Une campagne contre la cherté des médicaments censurée par les réseaux d’affichage

 Une campagne contre la cherté des médicaments censurée par les réseaux d’affichage

Les 12 affiches qui dénoncent les marges des laboratoires pharmaceutiques supportées par les malades et la sécurité sociale ont été boycottées par les réseaux d’affichage urbain.


Une campagne-choc et une pétition contre les prix « révoltants » des médicaments pour soigner notamment le cancer et l'hépatite C, sont lancées lundi par Médecins du Monde (MdM) qui appelle le gouvernement à prendre ses responsabilités afin de permettre l'accès de tous aux traitements. Mais, les réseaux d’affichage urbains (panneaux, métro, abribus) ont refusé de louer leurs espaces à MdM.


 


Logique de maximisation du profit des laboratoires


Ces prix « exorbitants mettent en danger le système de santé et on a déjà assisté au rationnement du traitement efficace de l'hépatite C pour la première fois de notre histoire », souligne Olivier Maguet, responsable à MdM de cette campagne. Le Solvadi (le sofosbuvir du laboratoire américain Gilead), premier des antiviraux efficaces contre l’hépatite C, a été un révélateur. Le traitement de 3 mois est vendu 41 000 par patient alors qu’il coûterait moins de 100 euros à produire, selon les travaux du chercheur Andrew Hill de l'Université de Liverpool, souligne MdM. Même constat pour le Glivec, un traitement contre la leucémie, qui est aujourd’hui vendu 40 000 euros par an et par patient pour un coût de production estimé à seulement 200 euros, selon les chiffres de l’ONG.


« Malheureusement, cette tendance à l'inflation des prix ne fait qu'augmenter et la Sécurité sociale peut de moins en moins payer », ajoute-t-il en évoquant également les nouveaux traitements du cancer (immunothérapie…), alors que 400 000 nouveaux cas de cette maladie sont observés chaque année. Les autorités chargées de réguler le marché des médicaments – qui dépendent de l'État – ne jouent plus leur rôle et s'alignent trop souvent sur les prix avancés par les laboratoires, déplore le Dr Françoise Sivignon, présidente de MdM.

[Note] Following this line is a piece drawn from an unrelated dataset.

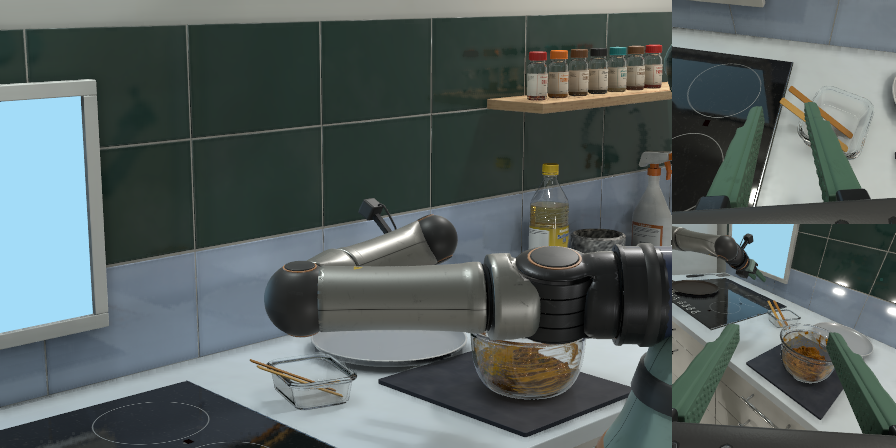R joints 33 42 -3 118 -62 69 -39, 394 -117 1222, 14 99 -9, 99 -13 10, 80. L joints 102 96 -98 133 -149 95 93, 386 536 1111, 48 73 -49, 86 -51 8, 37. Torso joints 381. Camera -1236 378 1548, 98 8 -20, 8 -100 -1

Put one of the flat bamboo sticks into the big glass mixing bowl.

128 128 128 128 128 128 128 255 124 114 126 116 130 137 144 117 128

Un rapport sénatorial américain de 2015 sur ce médicament a mis en évidence « la logique de maximisation du profit » à l'oeuvre dans tout le secteur comme avec les nouveaux médicaments contre le cancer, relève M. Maguet.


 


Boycott des afficheurs


La campagne de communication grand public vise donc à dénoncer « marges colossales et révoltantes » des laboratoires pharmaceutiques. Elle se décline en douze affiches axées sur la rentabilité des maladies : « Avec l’immobilier et le pétrole, quel est l’un des marchés les plus rentables ? La maladie » et « 1 milliard d’euros de bénéfice, l’hépatite C on en vit très bien ». Autre exemple : « Le mélanome c’est quoi exactement ? C’est 4 milliards d’euros de chiffre d’affaires ». La pétition adressée à Marisol Touraine, ministre de la Santé pour faire baisser le prix des médicaments est accessible en ligne sur : www.leprixdelavie.com.

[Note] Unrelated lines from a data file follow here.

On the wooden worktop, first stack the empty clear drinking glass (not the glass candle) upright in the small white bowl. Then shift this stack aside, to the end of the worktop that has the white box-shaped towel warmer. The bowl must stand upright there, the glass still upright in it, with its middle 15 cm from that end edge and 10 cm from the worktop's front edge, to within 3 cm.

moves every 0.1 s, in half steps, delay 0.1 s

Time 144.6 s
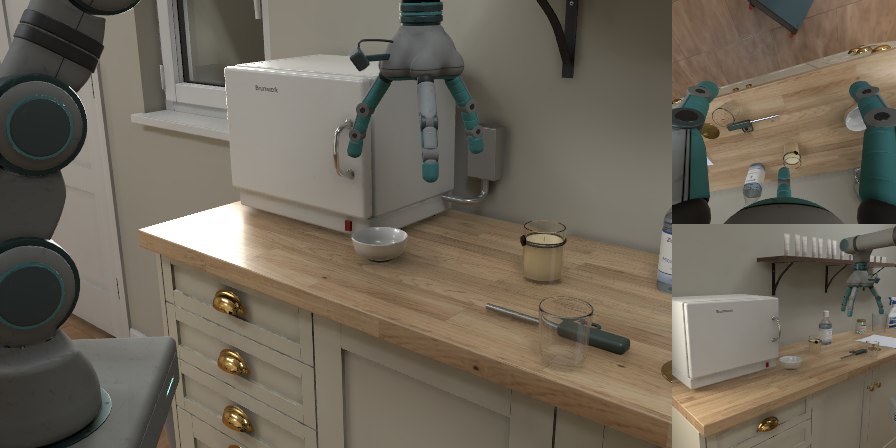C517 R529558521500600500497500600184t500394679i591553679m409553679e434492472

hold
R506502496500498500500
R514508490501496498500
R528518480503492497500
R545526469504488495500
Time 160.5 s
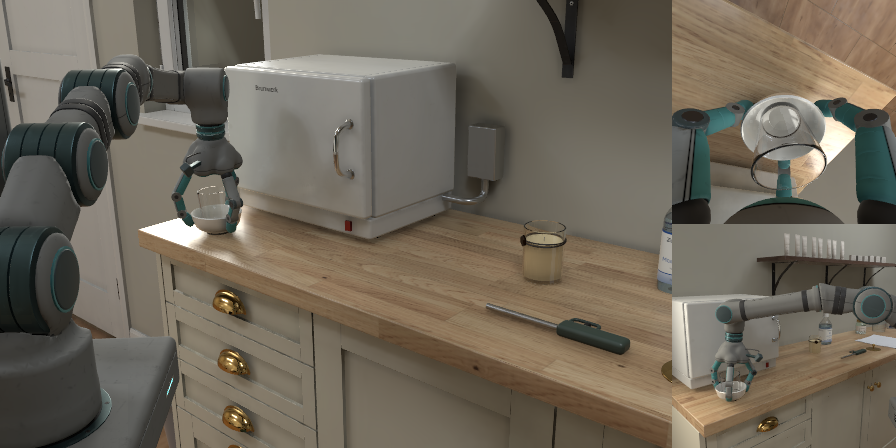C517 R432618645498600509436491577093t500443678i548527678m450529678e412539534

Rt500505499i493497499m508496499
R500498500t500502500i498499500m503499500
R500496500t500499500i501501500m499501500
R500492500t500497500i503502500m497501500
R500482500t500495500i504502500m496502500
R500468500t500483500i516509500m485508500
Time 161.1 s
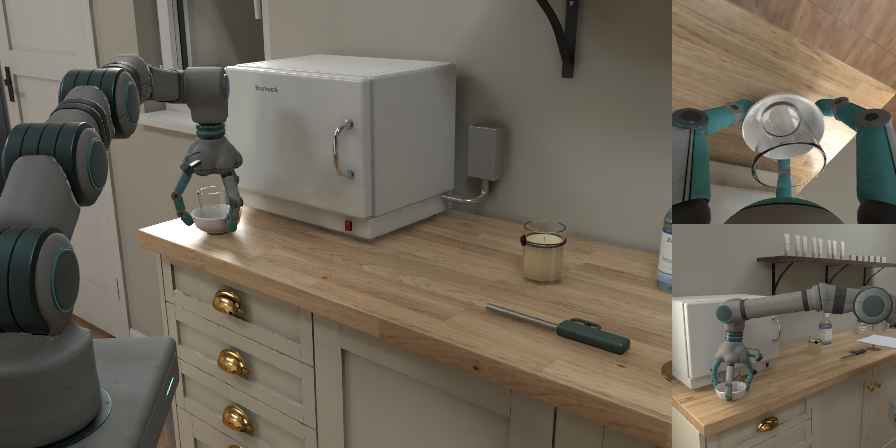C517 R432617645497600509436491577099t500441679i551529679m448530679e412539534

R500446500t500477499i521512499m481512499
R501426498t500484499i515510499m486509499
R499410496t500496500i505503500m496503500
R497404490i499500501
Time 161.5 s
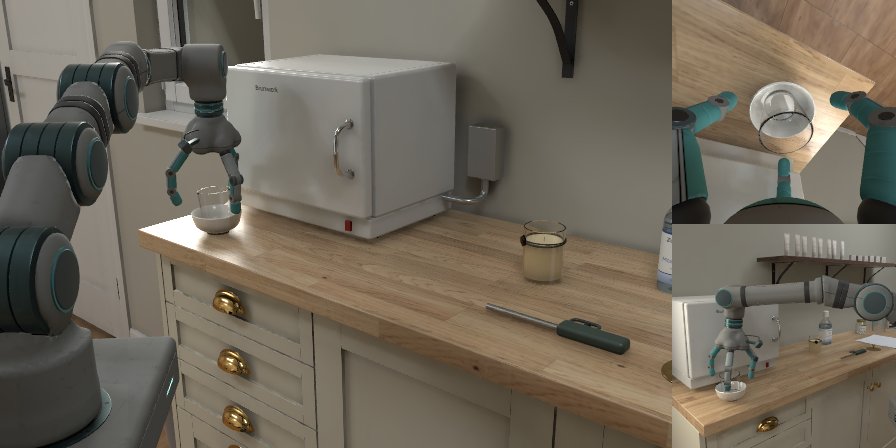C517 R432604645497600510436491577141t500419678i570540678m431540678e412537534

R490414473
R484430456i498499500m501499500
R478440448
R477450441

La campagne d'affichage urbain a toutefois été refusée par l’ensemble des réseaux d’afficheurs en raison d'un risque de réactions négatives de la part de l'industrie pharmaceutique, affirme le Dr Maguet. L’Autorité professionnelle de régulation de la publicité (ARPP) a en effet recommandé à ses membres de ne pas louer d’espaces à MdM, estimant que ces affiches pourraient nuire aux laboratoires pharmaceutiques. Les 1 200 bénévoles de l'ONG feront donc un « affichage sauvage » de la campagne par ailleurs diffusée via le web et les réseaux sociaux et dans les grands quotidiens nationaux.


De son côté, le Leem (industrie pharmaceutique) « réagit avec la plus grande fermeté aux propos caricaturaux et outranciers tenus par Médecins du Monde ». « Le prix de ces médicaments est fixé par le Comité économique des produits de santé (organisme dépendant de l'État, NDLR) à l’issue de négociations avec les industriels », rappelle-t-il.